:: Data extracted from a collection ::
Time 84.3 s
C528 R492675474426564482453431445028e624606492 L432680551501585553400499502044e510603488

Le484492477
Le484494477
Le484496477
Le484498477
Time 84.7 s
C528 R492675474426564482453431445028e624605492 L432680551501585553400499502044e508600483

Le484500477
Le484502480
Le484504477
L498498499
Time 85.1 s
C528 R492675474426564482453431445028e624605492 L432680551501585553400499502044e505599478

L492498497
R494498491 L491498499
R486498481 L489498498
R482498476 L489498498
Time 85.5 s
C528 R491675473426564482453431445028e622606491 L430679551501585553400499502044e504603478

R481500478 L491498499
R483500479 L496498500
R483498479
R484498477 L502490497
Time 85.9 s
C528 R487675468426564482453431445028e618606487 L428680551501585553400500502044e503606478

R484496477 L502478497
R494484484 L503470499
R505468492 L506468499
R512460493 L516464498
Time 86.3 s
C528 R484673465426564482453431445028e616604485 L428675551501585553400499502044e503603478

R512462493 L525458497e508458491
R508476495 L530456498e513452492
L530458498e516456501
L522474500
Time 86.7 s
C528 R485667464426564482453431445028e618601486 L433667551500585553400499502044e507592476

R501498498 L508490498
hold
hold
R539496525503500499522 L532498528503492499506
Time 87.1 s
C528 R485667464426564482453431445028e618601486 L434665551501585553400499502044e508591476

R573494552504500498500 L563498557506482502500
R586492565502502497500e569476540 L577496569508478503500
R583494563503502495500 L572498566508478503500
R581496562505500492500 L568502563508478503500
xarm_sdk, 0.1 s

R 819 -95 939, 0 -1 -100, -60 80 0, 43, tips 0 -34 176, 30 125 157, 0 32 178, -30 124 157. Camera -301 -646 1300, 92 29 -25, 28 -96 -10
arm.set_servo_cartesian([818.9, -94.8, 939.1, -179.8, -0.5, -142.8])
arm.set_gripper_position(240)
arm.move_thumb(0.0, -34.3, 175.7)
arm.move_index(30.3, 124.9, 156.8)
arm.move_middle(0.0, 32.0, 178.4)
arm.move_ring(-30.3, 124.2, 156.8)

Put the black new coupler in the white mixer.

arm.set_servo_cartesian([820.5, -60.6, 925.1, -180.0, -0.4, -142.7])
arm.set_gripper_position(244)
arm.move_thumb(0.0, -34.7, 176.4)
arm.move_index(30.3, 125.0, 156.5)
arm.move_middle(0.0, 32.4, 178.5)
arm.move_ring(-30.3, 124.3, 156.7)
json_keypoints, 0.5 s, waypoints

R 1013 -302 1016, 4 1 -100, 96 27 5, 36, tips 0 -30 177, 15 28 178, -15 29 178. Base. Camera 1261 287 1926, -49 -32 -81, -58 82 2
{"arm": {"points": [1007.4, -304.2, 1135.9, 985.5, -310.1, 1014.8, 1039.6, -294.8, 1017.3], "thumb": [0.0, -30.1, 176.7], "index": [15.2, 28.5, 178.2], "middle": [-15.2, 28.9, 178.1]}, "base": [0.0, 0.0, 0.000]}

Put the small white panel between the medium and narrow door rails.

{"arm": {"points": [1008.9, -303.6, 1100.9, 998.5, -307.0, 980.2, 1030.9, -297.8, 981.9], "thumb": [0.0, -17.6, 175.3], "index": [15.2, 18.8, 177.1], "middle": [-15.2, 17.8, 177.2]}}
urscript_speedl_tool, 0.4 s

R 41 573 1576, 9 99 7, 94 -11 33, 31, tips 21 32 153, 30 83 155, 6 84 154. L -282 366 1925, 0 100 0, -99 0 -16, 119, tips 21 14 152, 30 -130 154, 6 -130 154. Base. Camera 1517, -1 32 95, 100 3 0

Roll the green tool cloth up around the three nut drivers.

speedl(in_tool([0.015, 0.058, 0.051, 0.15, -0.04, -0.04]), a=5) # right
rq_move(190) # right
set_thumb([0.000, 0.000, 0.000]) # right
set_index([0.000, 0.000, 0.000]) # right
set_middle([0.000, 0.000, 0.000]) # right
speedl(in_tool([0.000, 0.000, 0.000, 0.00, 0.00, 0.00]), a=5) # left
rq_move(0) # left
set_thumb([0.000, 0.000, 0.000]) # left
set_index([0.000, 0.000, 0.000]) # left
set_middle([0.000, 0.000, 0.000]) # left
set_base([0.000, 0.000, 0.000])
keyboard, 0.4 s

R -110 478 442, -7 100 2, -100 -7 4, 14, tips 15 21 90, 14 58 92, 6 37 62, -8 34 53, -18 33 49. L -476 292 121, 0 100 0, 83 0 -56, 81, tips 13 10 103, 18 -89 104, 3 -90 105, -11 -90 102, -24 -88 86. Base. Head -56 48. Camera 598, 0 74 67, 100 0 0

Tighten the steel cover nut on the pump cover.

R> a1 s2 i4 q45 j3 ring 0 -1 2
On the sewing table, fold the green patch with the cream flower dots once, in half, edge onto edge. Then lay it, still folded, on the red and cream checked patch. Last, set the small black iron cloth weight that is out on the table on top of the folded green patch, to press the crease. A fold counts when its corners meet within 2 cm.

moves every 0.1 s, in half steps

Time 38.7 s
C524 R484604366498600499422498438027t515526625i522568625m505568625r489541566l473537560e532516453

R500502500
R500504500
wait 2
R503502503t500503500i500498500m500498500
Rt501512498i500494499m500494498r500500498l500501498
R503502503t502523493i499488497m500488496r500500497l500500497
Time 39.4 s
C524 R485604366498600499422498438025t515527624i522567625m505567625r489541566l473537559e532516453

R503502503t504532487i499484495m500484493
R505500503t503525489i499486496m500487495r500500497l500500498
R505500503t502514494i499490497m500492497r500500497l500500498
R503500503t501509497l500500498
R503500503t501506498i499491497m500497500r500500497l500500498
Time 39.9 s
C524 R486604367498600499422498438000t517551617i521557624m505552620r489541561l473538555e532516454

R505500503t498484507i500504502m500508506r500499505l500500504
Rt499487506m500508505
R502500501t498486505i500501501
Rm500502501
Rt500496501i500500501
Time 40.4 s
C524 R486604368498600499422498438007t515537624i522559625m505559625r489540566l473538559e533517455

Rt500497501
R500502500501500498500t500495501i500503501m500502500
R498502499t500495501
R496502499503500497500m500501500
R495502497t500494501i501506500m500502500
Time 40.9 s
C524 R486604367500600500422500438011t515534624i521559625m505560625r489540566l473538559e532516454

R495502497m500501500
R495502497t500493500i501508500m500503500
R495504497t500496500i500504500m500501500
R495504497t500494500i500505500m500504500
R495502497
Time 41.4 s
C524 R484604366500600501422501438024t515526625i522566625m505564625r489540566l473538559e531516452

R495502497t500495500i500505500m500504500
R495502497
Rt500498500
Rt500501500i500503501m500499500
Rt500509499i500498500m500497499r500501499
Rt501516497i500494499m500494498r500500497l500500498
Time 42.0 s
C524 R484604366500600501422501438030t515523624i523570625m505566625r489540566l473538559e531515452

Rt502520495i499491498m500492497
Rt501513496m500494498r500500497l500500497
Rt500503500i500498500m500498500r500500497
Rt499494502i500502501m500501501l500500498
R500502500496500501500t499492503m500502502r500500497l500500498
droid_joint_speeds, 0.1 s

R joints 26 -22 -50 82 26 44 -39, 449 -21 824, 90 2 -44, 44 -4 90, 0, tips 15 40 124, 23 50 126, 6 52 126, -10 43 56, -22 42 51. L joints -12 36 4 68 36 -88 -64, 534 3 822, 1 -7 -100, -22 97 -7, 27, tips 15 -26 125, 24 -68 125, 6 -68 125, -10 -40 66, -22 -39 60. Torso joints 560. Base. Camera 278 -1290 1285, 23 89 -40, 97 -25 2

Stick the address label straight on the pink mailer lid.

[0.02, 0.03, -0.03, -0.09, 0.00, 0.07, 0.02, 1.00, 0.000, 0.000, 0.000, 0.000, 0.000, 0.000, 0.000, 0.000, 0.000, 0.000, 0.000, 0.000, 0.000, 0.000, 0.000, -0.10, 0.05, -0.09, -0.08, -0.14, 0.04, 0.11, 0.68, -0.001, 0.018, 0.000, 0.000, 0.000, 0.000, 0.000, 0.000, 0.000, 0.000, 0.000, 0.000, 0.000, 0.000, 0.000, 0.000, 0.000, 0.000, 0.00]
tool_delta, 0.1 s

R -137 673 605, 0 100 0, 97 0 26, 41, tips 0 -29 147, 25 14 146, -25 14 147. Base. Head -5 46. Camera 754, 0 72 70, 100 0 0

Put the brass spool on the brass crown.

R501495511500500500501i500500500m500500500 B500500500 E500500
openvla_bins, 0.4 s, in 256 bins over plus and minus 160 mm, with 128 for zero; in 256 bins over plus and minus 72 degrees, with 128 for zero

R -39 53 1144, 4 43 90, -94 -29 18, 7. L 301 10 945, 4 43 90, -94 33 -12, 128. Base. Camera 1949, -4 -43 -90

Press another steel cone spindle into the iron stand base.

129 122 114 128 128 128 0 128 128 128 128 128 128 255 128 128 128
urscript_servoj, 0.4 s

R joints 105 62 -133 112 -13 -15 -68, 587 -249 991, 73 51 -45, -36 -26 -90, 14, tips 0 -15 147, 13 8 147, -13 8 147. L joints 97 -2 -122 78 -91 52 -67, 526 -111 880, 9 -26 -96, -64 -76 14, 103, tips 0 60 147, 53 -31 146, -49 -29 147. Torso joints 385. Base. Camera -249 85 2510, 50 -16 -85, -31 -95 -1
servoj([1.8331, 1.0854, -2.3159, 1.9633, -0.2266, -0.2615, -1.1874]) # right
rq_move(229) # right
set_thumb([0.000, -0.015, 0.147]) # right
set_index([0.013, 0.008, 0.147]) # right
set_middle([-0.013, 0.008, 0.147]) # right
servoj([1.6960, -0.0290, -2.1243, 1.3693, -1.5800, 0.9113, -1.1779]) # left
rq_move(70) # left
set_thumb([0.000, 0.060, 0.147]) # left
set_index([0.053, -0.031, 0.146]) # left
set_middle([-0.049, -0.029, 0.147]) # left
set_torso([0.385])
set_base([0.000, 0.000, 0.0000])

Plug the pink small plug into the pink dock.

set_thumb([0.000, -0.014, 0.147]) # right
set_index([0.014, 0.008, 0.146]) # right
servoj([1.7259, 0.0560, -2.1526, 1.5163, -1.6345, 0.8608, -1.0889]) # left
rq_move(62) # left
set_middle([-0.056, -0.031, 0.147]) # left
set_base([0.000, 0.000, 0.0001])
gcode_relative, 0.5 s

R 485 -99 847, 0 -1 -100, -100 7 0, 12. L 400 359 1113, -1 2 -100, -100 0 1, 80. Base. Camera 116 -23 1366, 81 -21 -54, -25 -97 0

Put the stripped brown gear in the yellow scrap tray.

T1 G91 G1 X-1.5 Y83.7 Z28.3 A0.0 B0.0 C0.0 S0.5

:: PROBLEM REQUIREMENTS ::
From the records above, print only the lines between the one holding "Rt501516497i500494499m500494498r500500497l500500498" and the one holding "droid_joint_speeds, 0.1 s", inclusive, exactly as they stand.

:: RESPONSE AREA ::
Rt501516497i500494499m500494498r500500497l500500498
Time 42.0 s
C524 R484604366500600501422501438030t515523624i523570625m505566625r489540566l473538559e531515452

Rt502520495i499491498m500492497
Rt501513496m500494498r500500497l500500497
Rt500503500i500498500m500498500r500500497
Rt499494502i500502501m500501501l500500498
R500502500496500501500t499492503m500502502r500500497l500500498
droid_joint_speeds, 0.1 s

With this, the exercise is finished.